A sum type in this language is created using Sum(c1 A1, ..., cn An), which contains objects of the form ci E : Sum(c1 A1, ..., cn An), where E: Ai. For example, booleans are encoded as Sum(true 1, false 1) where 1 is the unit type. The type of naturals is encoded as rec Nat : U = Sum (zero | succ Nat). Sum types are eliminated using case-analysis, written as fun(c1 M1, ..., cn Mn), where each constructor is ci and the associated handler is Mi. For example, the elimination rule for booleans can be encoded as:

Bool : U = Sum (true | false)
elimBool : Π C:Bool → U. C false → C true → Π b:Bool. C b
= λ C.λ h0.λ h1.fun (true → h1 | false → h0)

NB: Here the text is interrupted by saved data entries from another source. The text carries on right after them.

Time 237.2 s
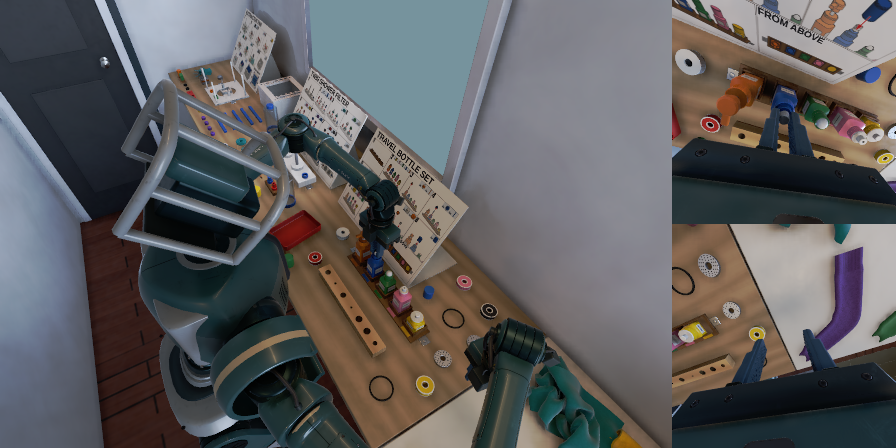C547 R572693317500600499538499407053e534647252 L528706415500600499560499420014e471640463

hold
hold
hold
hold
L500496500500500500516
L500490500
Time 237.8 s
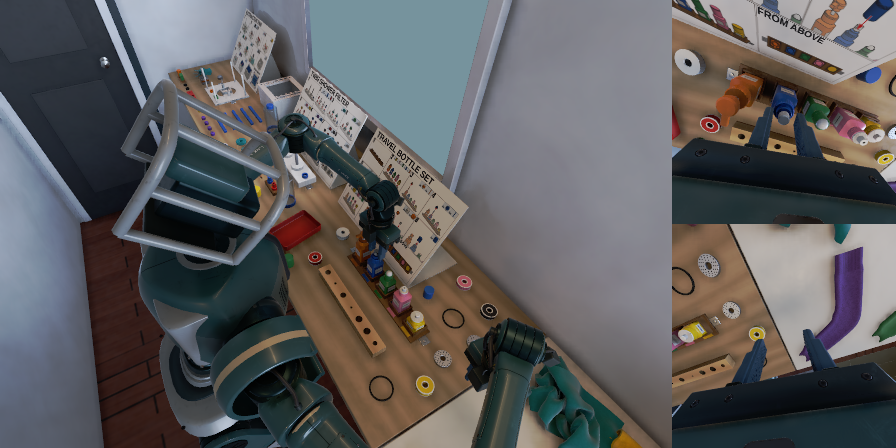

The evaluator for type-checking using a normalization-by-evaluation strategy, where it first converts Exp into Val (values), and then reads back Val into NExp (normal-form-read-back-expressions). This NExp contains for sum-type related expressions, extra information that was not present in the Exp syntax. For example, the value NFun (normal form of sum-type eliminator) holds on to the entire environment, as does NSum (normal form of sum type). These environments are compared when checking for equality of normal forms! The precise Haskell code is:

-- | Values
data Val =
  Lam Clos -- has closure
  | Fun SClos -- has sum-closure
  | Sum SClos -- has sum-closure

-- | Normal form expressions
data NExp = 
...
| NLam Int NExp -- no closure
| NFun NSClos -- holds onto closure!
| NSum NSClos -- holds onto closure!
  1. Why does the read back versions of sum types (NSum) and sum eliminators (NFun) need to compare the entire environment, while the same is not necessary for lambda (NExp)?
  2. Can I have a counterexample of terms that get incorrectly considered as equal if we forget their environments?

For completion, here are all the types:

type Branch = [(Name,Exp)]
data Rho = RNil | UpVar Rho Patt Val | UpDec Rho Decl
type SClos = (Branch, Rho)
data Clos = Cl Patt Exp Rho | ClCmp Clos Name

data NRho = NRNil | NUpVar NRho Patt NExp | NUpDec NRho Decl
type NSClos = (Branch, NRho)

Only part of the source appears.